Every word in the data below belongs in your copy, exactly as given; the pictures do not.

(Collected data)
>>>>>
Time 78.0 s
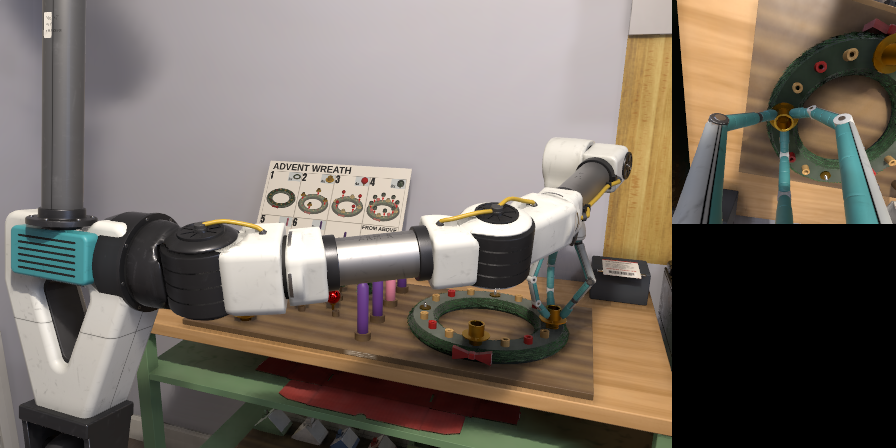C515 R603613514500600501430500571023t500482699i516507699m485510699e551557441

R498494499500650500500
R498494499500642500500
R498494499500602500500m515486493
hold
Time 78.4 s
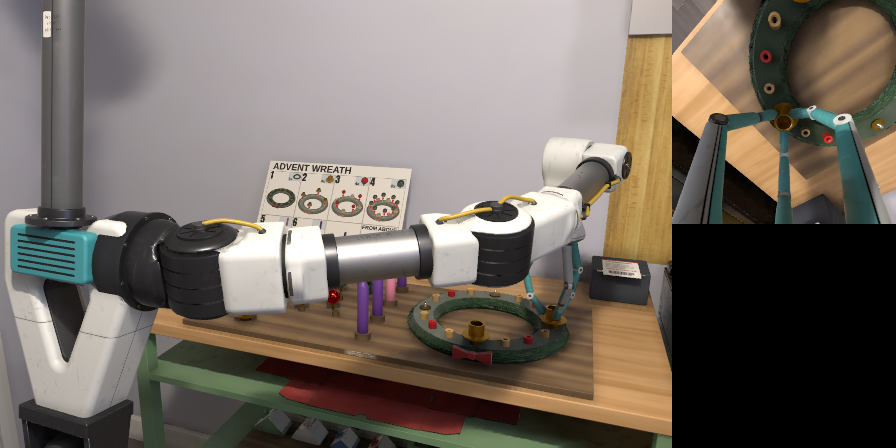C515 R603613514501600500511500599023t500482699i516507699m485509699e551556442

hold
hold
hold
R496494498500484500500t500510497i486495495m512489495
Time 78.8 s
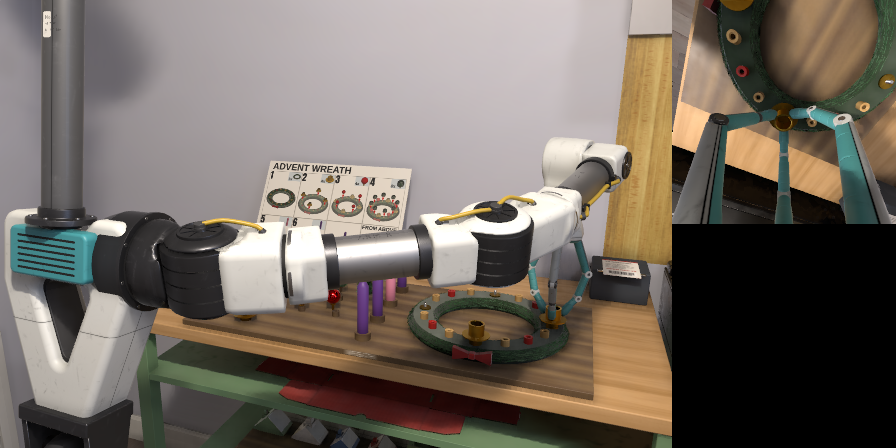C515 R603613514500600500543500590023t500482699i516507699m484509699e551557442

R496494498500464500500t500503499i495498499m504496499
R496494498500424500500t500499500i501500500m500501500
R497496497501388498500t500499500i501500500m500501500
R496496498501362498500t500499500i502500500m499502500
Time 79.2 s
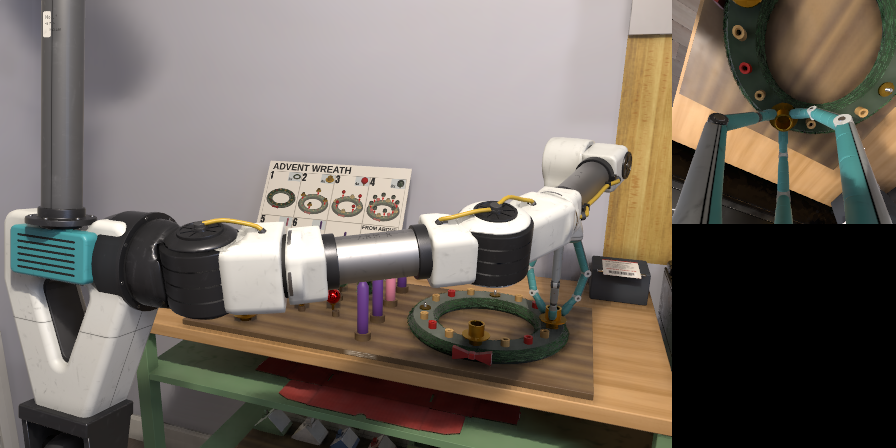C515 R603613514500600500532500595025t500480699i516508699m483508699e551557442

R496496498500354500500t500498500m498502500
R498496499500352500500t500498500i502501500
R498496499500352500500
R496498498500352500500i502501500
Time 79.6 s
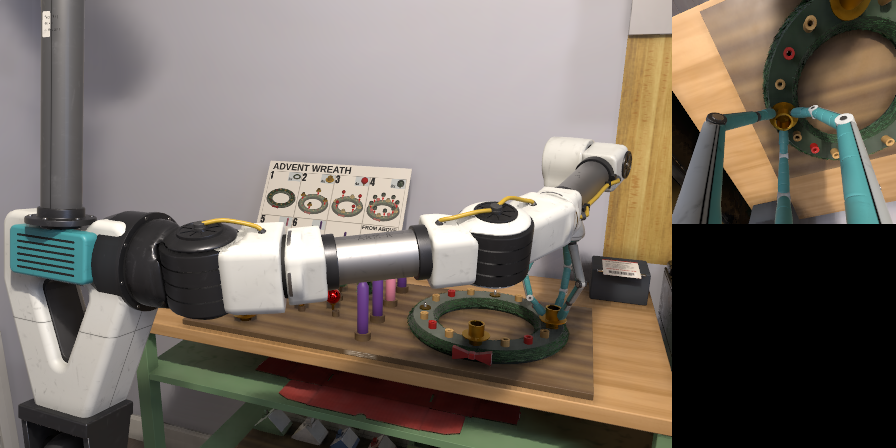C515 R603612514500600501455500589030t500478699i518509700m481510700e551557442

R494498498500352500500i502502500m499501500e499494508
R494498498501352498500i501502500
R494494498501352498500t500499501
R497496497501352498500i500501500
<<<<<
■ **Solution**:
Time 78.0 s
C515 R603613514500600501430500571023t500482699i516507699m485510699e551557441

R498494499500650500500
R498494499500642500500
R498494499500602500500m515486493
hold
Time 78.4 s
C515 R603613514501600500511500599023t500482699i516507699m485509699e551556442

hold
hold
hold
R496494498500484500500t500510497i486495495m512489495
Time 78.8 s
C515 R603613514500600500543500590023t500482699i516507699m484509699e551557442

R496494498500464500500t500503499i495498499m504496499
R496494498500424500500t500499500i501500500m500501500
R497496497501388498500t500499500i501500500m500501500
R496496498501362498500t500499500i502500500m499502500
Time 79.2 s
C515 R603613514500600500532500595025t500480699i516508699m483508699e551557442

R496496498500354500500t500498500m498502500
R498496499500352500500t500498500i502501500
R498496499500352500500
R496498498500352500500i502501500
Time 79.6 s
C515 R603612514500600501455500589030t500478699i518509700m481510700e551557442

R494498498500352500500i502502500m499501500e499494508
R494498498501352498500i501502500
R494494498501352498500t500499501
R497496497501352498500i500501500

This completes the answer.